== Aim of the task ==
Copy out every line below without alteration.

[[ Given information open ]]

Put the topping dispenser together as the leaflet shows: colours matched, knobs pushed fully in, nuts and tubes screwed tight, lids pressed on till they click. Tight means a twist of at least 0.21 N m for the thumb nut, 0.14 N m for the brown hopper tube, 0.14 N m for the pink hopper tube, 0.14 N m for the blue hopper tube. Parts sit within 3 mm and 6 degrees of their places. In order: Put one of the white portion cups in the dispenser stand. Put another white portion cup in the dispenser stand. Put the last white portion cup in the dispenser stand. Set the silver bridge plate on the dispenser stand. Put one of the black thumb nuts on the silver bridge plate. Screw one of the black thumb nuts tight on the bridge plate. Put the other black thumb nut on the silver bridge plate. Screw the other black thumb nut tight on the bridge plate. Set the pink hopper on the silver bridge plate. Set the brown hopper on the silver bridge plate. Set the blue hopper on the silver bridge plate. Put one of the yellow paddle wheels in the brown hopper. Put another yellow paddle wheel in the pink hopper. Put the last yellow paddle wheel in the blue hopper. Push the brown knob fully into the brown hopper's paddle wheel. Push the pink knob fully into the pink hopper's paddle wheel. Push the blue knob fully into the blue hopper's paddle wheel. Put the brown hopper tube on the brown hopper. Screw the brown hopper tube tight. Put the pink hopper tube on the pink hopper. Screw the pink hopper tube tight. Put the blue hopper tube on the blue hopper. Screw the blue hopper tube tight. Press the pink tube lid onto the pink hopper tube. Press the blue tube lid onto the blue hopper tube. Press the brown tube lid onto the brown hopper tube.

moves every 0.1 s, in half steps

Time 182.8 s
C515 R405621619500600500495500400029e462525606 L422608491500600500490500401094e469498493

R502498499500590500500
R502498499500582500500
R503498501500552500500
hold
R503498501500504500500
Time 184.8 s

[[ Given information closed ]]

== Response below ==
Put the topping dispenser together as the leaflet shows: colours matched, knobs pushed fully in, nuts and tubes screwed tight, lids pressed on till they click. Tight means a twist of at least 0.21 N m for the thumb nut, 0.14 N m for the brown hopper tube, 0.14 N m for the pink hopper tube, 0.14 N m for the blue hopper tube. Parts sit within 3 mm and 6 degrees of their places. In order: Put one of the white portion cups in the dispenser stand. Put another white portion cup in the dispenser stand. Put the last white portion cup in the dispenser stand. Set the silver bridge plate on the dispenser stand. Put one of the black thumb nuts on the silver bridge plate. Screw one of the black thumb nuts tight on the bridge plate. Put the other black thumb nut on the silver bridge plate. Screw the other black thumb nut tight on the bridge plate. Set the pink hopper on the silver bridge plate. Set the brown hopper on the silver bridge plate. Set the blue hopper on the silver bridge plate. Put one of the yellow paddle wheels in the brown hopper. Put another yellow paddle wheel in the pink hopper. Put the last yellow paddle wheel in the blue hopper. Push the brown knob fully into the brown hopper's paddle wheel. Push the pink knob fully into the pink hopper's paddle wheel. Push the blue knob fully into the blue hopper's paddle wheel. Put the brown hopper tube on the brown hopper. Screw the brown hopper tube tight. Put the pink hopper tube on the pink hopper. Screw the pink hopper tube tight. Put the blue hopper tube on the blue hopper. Screw the blue hopper tube tight. Press the pink tube lid onto the pink hopper tube. Press the blue tube lid onto the blue hopper tube. Press the brown tube lid onto the brown hopper tube.

moves every 0.1 s, in half steps

Time 182.8 s
C515 R405621619500600500495500400029e462525606 L422608491500600500490500401094e469498493

R502498499500590500500
R502498499500582500500
R503498501500552500500
hold
R503498501500504500500
Time 184.8 s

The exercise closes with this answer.